In I6cae11c1e89f6ccc78cb5bfaf61ef78e846e87be, we attempted to fix
an error where long-running workers never reset their watchdog
timeout flag, meaning that once a job timed out, all further jobs
on that worker timed out.  That change cleared the flag each time
ansible ran.  However, that flag is also used in conjunction with
the abort flag to determine whether a failed or null result should
be sent back to Zuul (a null result will cause a job to be
rescheduled).  By clearing the flag before, say, a post playbook
we would lose the information that the abort was due to a timeout
rather than a direct abort request, and return the null result to
Zuul.  This means all jobs that timeout would be relaunched.
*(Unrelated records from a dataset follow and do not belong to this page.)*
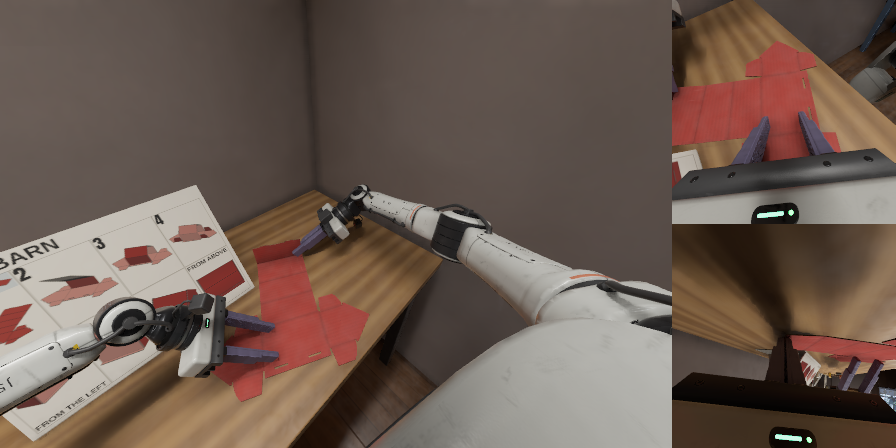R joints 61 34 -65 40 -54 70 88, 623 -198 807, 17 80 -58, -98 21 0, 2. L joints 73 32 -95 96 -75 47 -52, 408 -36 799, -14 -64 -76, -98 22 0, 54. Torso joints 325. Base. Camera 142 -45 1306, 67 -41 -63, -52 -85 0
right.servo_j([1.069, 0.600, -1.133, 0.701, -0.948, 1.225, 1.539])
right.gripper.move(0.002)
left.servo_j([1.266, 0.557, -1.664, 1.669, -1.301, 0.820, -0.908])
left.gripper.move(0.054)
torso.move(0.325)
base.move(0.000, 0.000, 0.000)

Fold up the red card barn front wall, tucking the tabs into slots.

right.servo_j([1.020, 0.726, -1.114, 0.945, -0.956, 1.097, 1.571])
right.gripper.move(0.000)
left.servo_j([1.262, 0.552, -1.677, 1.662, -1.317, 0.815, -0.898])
Instead of clearing the flag before each ansible run, clear it once
at the start of the job launch.  This means it will be set for any
ansible timeout.  That should be fine for both the aborted job check
as well as the new "timed out" log message.

The typo this change corrects indicates this was the intended logic.

Change-Id: Ie31409a7706b6cf4d7ce858b4d5f0c00e4ee31da
This commit is contained in:
James E. Blair 2016-12-14 10:12:15 -08:00
parent cef224d162
commit 7f7ddbdfa0
1 changed files with 1 additions and 7 deletions

View File

@ -815,7 +815,7 @@ class NodeWorker(object):
result = None
self._sent_complete_event = False
self._aborted_job = False
self._watchog_timeout = False
self._watchdog_timeout = False
try:
self.sendStartEvent(job_name, args)
@ -1424,8 +1424,6 @@ class NodeWorker(object):
preexec_fn=os.setsid,
env=env_copy,
)
# Reset timeout flag
self._watchdog_timeout = False
ret = None
watchdog = Watchdog(ANSIBLE_DEFAULT_PRE_TIMEOUT,
self._ansibleTimeout,
@ -1467,8 +1465,6 @@ class NodeWorker(object):
preexec_fn=os.setsid,
env=env_copy,
)
# Reset timeout flag
self._watchdog_timeout = False
ret = None
watchdog = Watchdog(timeout + ANSIBLE_WATCHDOG_GRACE,
self._ansibleTimeout,
@ -1522,8 +1518,6 @@ class NodeWorker(object):
preexec_fn=os.setsid,
env=env_copy,
)
# Reset timeout flag
self._watchdog_timeout = False
ret = None
watchdog = Watchdog(ANSIBLE_DEFAULT_POST_TIMEOUT,
self._ansibleTimeout,